Shumard: Ensuring that there hasn't been any transmission of data is one.  Facebook does have a Webmail feature embedded into it, and we want to make sure there isn't any data leakage. We want to make sure that through some level of wandering there isn't a mention of Cigna in an inappropriate way on those sites. 

We have a data classification system and most of the data we have is highly sensitive. We would not expect employees on their own machines on their own time to act as representatives of Cigna. Even before Web 2.0--even before IT consumerization--when you had blogs or other sorts of communications tools, we did not expect people on their own time to make comments or share inside information or other information that could be detrimental to the company.

FCIO: What technologies do you use to prevent data leakage?

Shumard: We use a couple different monitoring products on gateways and desktops. We're looking for key words and key phrases and other criteria. We also use a certain level of encryption on the desktop as well as on data that goes to removable media.

Training and communication, and making sure everyone understands are also important.

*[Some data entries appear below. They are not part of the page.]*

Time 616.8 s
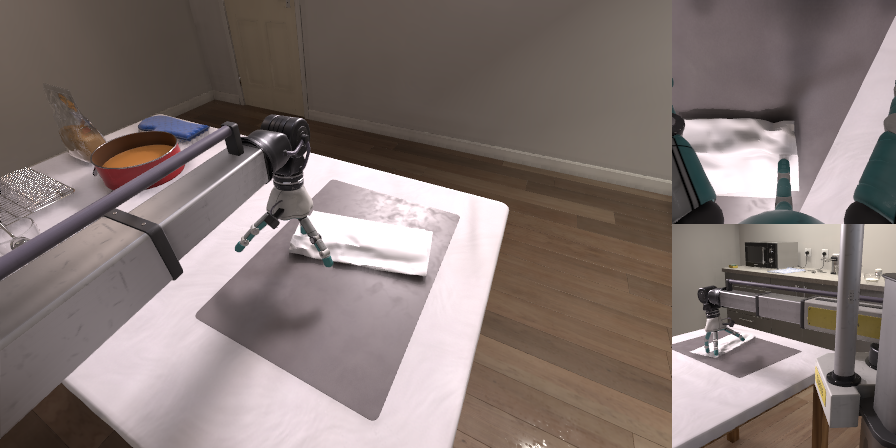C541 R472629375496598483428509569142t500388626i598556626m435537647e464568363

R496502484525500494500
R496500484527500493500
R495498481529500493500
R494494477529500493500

We have a pretty robust training process around security and privacy. There's training that all employees get, and there's focused training based on specific user groups and specific requirements. We offer webinar activity that people can register for.  There is a measure to determine how much they've garnered from the training. 

FCIO: Have you noticed any impact on productivity since employees started using social media at work?

Shumard: I don't know that we'd say we've seen any issues around productivity.  We look at productivity as something that individual managers would assess. 

FCIO: What other effects have you seen from employee use of social media?

Shumard:  I think it's had a very positive impact for morale overall. As you merge the work/life environments and the lines blur between the two, it is one more tool to give employees. To a certain extent, it makes them more productive. It makes their lives easier.